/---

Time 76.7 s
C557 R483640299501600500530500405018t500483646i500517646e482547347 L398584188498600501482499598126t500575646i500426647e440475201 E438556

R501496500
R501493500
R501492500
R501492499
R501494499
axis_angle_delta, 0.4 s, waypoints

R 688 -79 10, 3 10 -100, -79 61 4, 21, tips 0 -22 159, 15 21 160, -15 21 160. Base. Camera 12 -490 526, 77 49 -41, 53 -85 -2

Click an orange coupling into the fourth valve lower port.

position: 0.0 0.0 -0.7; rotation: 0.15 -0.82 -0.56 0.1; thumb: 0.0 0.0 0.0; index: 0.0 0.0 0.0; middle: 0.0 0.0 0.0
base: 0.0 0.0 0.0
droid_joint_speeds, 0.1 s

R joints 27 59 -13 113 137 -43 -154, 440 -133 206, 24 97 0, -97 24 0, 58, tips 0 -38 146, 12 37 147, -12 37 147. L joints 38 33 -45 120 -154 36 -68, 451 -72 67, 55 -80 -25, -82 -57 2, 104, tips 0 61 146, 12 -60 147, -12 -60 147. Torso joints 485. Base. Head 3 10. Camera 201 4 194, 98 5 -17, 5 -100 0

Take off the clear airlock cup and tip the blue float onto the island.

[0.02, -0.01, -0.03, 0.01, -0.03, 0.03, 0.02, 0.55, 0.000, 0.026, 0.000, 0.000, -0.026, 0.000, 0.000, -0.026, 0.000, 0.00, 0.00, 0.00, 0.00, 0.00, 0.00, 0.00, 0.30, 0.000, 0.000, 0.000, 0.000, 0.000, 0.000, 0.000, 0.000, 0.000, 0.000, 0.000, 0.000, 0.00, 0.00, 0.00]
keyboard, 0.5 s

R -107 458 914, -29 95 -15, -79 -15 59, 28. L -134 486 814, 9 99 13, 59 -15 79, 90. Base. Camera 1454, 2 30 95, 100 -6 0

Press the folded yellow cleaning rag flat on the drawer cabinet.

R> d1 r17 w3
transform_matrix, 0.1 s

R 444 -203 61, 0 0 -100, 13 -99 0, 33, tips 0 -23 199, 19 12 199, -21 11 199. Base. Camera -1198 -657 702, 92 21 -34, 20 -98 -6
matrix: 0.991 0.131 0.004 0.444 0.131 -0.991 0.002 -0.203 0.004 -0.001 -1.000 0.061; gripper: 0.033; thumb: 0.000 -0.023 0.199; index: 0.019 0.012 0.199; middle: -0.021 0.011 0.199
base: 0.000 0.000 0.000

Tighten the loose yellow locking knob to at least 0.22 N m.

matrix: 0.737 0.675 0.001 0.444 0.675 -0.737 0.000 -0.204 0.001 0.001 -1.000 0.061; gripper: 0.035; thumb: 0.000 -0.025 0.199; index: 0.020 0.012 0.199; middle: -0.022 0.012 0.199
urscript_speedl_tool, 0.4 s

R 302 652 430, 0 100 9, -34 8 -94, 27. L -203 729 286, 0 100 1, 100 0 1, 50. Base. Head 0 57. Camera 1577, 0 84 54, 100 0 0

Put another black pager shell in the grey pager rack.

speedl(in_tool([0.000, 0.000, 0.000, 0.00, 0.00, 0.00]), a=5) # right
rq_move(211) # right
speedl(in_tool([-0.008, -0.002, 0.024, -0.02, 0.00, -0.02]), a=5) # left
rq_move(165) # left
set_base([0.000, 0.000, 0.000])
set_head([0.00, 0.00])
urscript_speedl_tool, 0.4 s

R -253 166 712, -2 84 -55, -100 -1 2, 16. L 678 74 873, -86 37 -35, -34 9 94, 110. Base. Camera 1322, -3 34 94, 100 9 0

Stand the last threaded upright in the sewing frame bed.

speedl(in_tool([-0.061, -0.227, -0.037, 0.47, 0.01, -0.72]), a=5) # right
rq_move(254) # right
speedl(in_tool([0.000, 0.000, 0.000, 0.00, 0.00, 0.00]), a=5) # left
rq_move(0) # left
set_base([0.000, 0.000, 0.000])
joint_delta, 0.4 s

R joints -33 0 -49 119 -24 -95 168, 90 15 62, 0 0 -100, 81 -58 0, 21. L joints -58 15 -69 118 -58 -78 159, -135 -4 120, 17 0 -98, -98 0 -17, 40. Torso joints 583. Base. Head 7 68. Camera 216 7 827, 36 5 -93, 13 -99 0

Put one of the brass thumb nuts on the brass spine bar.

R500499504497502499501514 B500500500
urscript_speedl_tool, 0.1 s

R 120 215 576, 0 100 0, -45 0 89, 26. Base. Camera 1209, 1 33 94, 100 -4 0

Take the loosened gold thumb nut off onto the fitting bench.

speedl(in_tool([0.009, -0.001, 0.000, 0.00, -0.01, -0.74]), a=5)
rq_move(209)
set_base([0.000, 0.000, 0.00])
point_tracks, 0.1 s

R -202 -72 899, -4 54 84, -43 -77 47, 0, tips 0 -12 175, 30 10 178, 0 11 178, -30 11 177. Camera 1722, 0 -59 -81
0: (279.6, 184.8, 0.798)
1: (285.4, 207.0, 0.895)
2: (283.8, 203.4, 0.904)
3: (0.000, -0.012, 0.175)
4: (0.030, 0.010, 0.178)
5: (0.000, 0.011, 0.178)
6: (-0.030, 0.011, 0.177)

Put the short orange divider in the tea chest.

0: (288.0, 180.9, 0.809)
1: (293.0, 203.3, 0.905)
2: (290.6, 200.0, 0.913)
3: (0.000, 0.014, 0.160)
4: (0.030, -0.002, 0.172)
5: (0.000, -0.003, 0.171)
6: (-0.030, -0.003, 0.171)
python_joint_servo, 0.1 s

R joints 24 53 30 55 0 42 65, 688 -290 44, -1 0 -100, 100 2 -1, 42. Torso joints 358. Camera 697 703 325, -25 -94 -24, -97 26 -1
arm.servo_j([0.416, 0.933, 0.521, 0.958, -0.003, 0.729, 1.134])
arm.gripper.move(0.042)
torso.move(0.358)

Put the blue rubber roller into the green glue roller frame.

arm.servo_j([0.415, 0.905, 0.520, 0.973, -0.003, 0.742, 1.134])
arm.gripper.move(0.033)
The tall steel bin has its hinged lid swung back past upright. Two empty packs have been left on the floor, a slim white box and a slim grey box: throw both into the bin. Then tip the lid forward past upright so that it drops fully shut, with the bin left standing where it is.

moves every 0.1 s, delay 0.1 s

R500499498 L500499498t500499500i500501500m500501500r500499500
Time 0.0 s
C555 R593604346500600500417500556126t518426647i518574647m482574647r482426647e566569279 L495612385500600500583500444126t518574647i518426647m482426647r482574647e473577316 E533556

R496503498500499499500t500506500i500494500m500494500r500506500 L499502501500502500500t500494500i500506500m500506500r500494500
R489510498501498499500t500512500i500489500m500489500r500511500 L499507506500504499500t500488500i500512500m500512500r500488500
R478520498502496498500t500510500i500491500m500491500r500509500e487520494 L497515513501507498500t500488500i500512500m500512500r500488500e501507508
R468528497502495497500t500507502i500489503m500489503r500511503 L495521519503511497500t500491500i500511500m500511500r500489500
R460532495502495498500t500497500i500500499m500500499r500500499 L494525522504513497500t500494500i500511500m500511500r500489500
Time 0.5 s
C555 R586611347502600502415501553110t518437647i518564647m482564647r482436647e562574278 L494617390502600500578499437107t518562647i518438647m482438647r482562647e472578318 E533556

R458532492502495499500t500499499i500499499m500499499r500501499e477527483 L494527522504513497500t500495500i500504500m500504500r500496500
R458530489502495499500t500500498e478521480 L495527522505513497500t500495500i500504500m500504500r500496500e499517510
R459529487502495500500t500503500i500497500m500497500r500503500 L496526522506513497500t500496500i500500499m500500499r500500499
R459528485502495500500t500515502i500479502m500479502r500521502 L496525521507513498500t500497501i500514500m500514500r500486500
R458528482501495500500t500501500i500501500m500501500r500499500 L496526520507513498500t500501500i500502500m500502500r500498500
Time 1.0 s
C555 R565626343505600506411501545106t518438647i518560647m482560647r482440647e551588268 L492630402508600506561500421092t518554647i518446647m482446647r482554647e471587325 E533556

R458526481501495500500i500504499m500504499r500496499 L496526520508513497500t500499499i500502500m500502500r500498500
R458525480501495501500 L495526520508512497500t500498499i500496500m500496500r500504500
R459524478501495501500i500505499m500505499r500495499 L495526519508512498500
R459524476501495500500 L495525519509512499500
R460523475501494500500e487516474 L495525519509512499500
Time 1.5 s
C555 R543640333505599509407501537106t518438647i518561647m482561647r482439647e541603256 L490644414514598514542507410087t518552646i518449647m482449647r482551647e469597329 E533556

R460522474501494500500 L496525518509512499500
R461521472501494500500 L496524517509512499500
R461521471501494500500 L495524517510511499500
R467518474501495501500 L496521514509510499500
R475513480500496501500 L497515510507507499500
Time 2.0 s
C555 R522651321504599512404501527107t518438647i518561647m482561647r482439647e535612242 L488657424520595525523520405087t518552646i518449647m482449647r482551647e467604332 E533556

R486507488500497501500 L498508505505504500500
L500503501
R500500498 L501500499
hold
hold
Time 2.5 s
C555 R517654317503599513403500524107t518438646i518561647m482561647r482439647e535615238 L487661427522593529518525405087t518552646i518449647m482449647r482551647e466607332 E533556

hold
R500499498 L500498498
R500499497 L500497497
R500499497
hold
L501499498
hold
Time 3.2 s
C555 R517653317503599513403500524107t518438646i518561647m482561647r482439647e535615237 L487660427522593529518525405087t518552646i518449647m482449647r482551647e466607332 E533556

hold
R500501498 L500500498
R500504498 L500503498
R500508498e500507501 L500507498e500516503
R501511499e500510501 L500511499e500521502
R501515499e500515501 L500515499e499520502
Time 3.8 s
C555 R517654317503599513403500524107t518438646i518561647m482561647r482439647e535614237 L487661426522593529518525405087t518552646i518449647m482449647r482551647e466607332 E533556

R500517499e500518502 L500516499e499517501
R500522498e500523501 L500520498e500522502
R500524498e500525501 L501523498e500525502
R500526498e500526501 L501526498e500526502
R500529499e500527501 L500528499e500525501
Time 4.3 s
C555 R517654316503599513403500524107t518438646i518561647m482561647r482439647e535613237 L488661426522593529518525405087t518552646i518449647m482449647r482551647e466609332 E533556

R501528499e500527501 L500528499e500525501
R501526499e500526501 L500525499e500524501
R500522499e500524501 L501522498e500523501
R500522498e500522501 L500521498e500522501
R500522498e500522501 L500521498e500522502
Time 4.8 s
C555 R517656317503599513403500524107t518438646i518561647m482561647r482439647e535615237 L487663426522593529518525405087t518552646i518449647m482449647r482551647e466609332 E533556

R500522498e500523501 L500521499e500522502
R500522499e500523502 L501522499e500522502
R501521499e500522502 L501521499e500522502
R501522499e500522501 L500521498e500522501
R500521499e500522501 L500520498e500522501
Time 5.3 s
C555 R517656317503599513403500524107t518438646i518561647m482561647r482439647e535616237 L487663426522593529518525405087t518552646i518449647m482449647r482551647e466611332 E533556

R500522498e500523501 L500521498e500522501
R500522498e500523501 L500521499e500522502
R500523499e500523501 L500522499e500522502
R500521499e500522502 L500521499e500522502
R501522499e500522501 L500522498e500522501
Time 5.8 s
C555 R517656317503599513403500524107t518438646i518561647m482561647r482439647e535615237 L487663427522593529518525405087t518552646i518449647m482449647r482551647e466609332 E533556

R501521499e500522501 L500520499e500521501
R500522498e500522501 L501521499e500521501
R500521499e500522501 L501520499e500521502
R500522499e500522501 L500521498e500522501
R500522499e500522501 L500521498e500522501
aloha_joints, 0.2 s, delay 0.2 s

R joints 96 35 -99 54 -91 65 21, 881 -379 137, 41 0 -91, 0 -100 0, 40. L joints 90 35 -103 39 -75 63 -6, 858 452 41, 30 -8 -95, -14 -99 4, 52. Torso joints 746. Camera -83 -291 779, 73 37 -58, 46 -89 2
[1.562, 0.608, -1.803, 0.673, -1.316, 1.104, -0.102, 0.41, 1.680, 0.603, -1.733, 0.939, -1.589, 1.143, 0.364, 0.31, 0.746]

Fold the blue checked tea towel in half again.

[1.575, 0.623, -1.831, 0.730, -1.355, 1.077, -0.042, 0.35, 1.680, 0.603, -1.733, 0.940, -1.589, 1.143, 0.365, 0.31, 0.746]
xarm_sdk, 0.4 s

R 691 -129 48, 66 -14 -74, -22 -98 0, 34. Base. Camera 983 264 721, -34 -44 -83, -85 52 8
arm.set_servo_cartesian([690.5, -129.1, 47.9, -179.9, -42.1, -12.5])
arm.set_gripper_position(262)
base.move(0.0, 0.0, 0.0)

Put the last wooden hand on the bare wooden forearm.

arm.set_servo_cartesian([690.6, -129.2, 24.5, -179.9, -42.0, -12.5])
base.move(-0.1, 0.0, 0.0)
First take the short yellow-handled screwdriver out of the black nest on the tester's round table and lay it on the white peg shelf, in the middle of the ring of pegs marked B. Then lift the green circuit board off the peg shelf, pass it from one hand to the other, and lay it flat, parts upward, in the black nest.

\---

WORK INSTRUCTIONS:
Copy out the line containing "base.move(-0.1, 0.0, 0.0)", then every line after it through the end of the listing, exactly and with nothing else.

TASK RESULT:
base.move(-0.1, 0.0, 0.0)
First take the short yellow-handled screwdriver out of the black nest on the tester's round table and lay it on the white peg shelf, in the middle of the ring of pegs marked B. Then lift the green circuit board off the peg shelf, pass it from one hand to the other, and lay it flat, parts upward, in the black nest.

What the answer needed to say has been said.